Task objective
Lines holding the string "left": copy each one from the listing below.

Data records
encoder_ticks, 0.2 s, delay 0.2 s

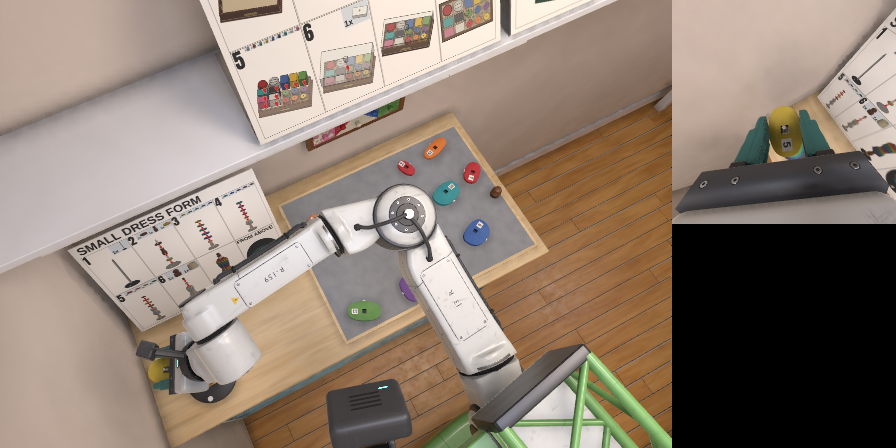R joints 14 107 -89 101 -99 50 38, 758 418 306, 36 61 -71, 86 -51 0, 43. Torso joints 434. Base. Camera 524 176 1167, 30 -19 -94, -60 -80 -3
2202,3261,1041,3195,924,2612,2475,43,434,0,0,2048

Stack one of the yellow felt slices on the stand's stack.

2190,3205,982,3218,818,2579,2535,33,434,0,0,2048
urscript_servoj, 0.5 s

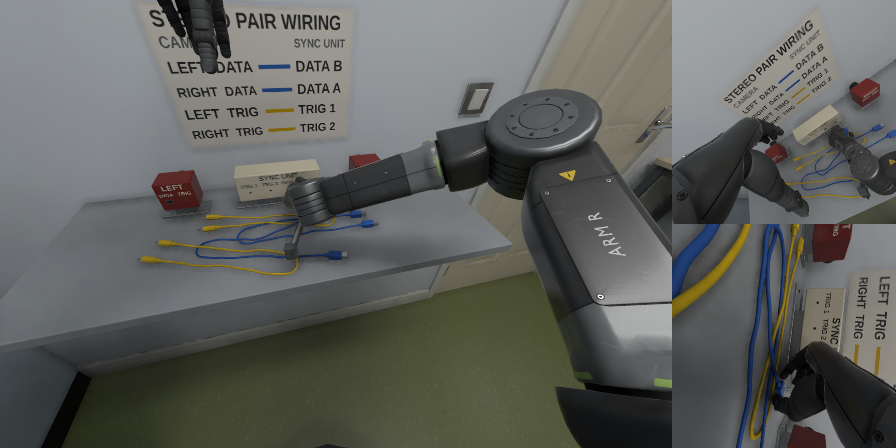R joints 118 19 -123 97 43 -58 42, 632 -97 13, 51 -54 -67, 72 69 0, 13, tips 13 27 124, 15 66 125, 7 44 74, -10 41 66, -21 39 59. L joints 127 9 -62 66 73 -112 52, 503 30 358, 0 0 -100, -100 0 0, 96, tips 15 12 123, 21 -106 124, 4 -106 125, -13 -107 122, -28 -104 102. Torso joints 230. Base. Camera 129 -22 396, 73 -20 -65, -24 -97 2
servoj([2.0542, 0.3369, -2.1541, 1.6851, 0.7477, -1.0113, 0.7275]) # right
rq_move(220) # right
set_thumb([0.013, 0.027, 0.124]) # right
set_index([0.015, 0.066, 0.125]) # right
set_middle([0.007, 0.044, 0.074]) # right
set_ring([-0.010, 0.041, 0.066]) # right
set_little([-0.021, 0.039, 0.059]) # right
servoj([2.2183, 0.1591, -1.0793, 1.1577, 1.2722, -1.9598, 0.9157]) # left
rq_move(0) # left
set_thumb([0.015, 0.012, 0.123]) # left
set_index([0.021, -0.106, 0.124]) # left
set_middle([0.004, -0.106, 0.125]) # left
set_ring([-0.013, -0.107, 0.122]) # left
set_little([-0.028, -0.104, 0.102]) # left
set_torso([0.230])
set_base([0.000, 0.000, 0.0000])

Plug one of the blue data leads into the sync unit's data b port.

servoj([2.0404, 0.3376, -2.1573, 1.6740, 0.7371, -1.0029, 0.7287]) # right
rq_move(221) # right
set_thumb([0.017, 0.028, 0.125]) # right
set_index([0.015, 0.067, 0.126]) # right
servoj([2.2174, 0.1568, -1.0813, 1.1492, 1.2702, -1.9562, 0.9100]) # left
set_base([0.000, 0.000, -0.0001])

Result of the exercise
servoj([2.2183, 0.1591, -1.0793, 1.1577, 1.2722, -1.9598, 0.9157]) # left
rq_move(0) # left
set_thumb([0.015, 0.012, 0.123]) # left
set_index([0.021, -0.106, 0.124]) # left
set_middle([0.004, -0.106, 0.125]) # left
set_ring([-0.013, -0.107, 0.122]) # left
set_little([-0.028, -0.104, 0.102]) # left
servoj([2.2174, 0.1568, -1.0813, 1.1492, 1.2702, -1.9562, 0.9100]) # left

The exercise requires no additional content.